牛劍學院跟英國皇室的關係密切、錯綜複雜。但從果效來看,千多年的君主政權,給予牛劍的支援:全程達八百多年!這對於這兩所大學的發展,固然十分重要。從法理的角度看,由於每一所學院,都是英皇御准,這意味著每所學院的憲章,若要改動,須先得數百個院士,大部分投票支持,再呈國會批准。因此,憲章的大幅改動,難若登天。這立憲方法,有助一個成功的學院制度,長久地持續下去。

三寶之最

學院競爭、財政獨立、英皇御准:是牛劍的三大法寶。這三寶之中,應以「學院競爭」為上。其餘兩寶,是維持這個競爭制度的方法。競爭是成功的要素:這是經濟學、生物學的共同觀點了。

大學之外,劍橋當然也跟其他大學競爭。不過,大學內外的競爭方式,顯然有所不同。
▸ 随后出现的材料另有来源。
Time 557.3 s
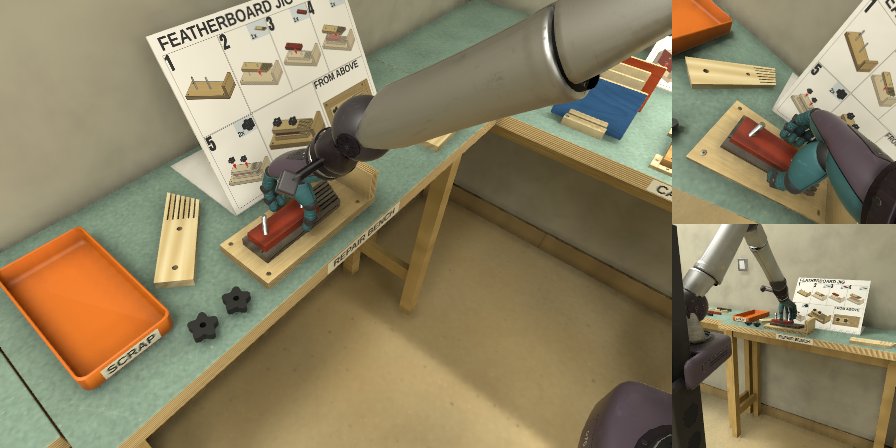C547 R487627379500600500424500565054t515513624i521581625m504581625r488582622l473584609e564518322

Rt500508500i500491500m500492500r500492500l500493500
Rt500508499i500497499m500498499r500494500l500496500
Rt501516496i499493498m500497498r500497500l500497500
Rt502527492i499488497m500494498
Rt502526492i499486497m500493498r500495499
例如美國的名校,實力都放在研究院裡。研究成果,公之於世,競爭的方法也比較清晰。本科生沒有研究成果,大學之間就難以直接比較了:總不能比較一下,誰家大學,產出一級榮譽生較多吧 ?

(近年GPA盛行,卻引致「發水成績」的趨勢 ? )

牛劍學院制度成功之處,就是把高考的競爭,延續到學院,為本科生及學院導師,提供一個公平競爭的平臺。學院及導師制,應是牛劍獨有,這可能是歷史的偶然,但顯然是培養本科生的優良制度。佛利民訪問凱思一年之後,亦有如斯結論。

見賢思齊

戰前的港大,學生必須入住宿舍。戰後百廢待興,學生人數增加,「必須住宿」的原則,亦不能維持。五十年代,六名來自大馬的聖約翰宿生,為推動宿舍之間的友誼,創立了馬來人杯:即舍堂體育比賽全年總冠軍。自此,宿舍之間的競爭,便集中在體育比賽了。時至今日,舍堂文化的許多面貌,都是從體育競技演變出來。體育比賽培養學生堅毅不屈、忠誠團結的精神。在今天的社會,這些價值,對於大學生,尤其重要。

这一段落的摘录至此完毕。